When the temperature slips below -30 or a blizzard drops in, compassion is what ensures redneck John Birch Republican trappers check on Pinko-liberal tree-hugging hippies out of genuine concern – and vice versa. Compassion makes winter pipeline haul road truckers uniformly pull over to help despised out-of-state job-seekers change their tire. It’s not a big deal back home because eventually everyone learns: ‘There, but for the grace of God, go I’. The jokes about ‘Tourist Season’ (it’s legal to shoot ’em now, right?) are the same in Alaska as they are here. However, if a blizzard whips up and scoots a developer’s Lexus or an attorney’s Jaguar into the ditch here in Shandaken, I’ll do the same thing I’d do back home. I get them into our house where it’s warm, lend them my phone while I head out with my snow shovel and start digging them out.

No, of course I don’t expect that they’d do the same for me. That’s not the point. Compassion is never about getting something in return, let alone ‘doing the right thing’. Compassion is action that comes from realizing the other fella has a right to be mistaken because that’s the first step to learning something better. I’ve been wrong before, and had folks say pretty nasty things to me because of it. I’ll be damned if I’m gonna make someone else suffer unnecessarily while learning they’re mistaken. So, sometimes compassion helps me find a kinder, more respectful way to speak with those mistaken about me. Yeah, some individuals don’t want to hear it. They seem determined to ‘hit the pothole’ because they’re convinced it doesn’t exist. Compassion doesn’t demand I let them run over me. I get out of the way. However, nothing gives me the right to make someone miserable just because they’re mistaken about something and I supposedly ‘know’ it.

And this is where those two old clan-mothers come in. They reminded me that, in the Mohawk longhouse, the traditional political way was to build consensus. Sure, it takes more time, but the advantage of consensus is it preserves the community. Too often, popularity is simply a hiding place for those lacking the courage to step across the line and privately meet with the opposite side of an issue. The result is a fractured constituency locked in pervasive mudslinging and leaders quarantined from meaningful dialogue with their opponents out of fear of alienating their constituencies. Sounds like my grandfather’s rez.

There’s a good saying my wife taught me: no one person has all the pieces of the picture. Certainly not any one of the numerous one-person PACs (political action committees) that sprouted so abundantly this fall. However, when silent fence-sitters AND mudslingers see two ardent opponents identify common ground, it encourages fence-sitters and mudslingers alike to find ways to build on it.

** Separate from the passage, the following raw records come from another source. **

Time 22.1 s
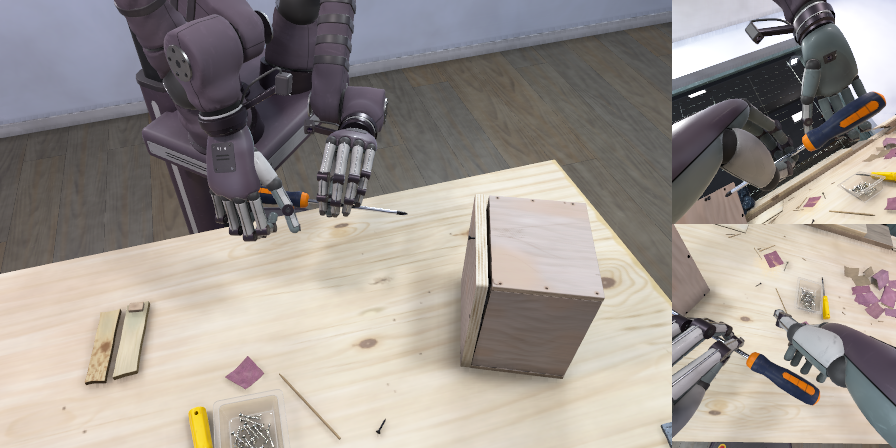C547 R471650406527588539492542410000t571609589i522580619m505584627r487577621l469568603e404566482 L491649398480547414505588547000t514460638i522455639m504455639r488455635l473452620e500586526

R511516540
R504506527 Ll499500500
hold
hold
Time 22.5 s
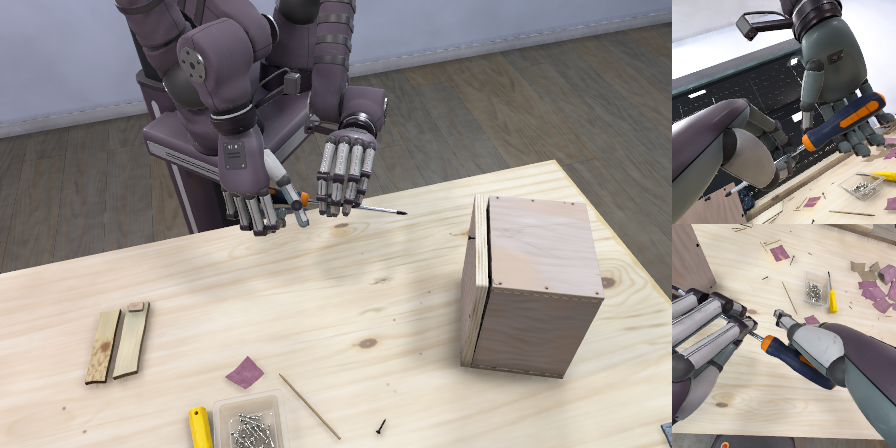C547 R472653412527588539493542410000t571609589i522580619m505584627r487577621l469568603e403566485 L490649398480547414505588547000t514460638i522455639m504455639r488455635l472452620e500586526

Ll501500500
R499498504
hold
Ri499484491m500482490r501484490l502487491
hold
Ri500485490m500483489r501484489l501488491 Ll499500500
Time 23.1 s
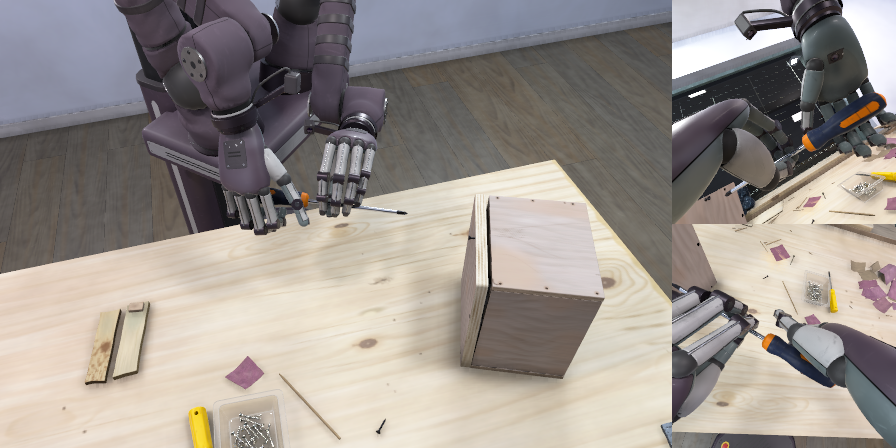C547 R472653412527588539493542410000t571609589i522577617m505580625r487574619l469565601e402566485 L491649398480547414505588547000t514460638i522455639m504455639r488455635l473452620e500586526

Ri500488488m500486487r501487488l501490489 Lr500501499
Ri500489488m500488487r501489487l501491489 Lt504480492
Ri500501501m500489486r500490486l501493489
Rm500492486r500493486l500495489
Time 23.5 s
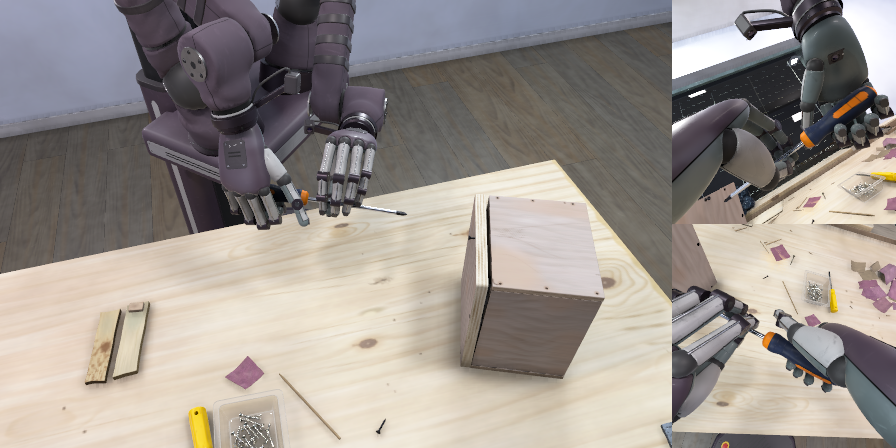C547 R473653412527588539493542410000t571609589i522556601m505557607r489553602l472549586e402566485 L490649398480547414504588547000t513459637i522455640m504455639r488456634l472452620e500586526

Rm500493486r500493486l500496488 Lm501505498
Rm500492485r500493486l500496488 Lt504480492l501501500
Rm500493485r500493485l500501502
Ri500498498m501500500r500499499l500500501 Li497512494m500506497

The political issues facing Shandaken are tough. There’s a clear mandate to protect the natural beauty and resources of this valley. However, the community also suffers from dependence on a fickle seasonal tourist income and lack of a nearby manufacturing or high-compensating service industry. Limited funds further hamper efforts at attracting such businesses here. Can this community identify development projects it enthusiastically supports? Without a doubt it can. Achieving this, however, will require more than novel ideas. It will require a community-engaging process that levels the playing field and truly honors all opinions. If leaders AND constituents can summon the discipline, courage AND compassion to build consensus on the issues, success is assured. Courage and compassion; we all know you have them in abundance – they just need to be applied in a new way.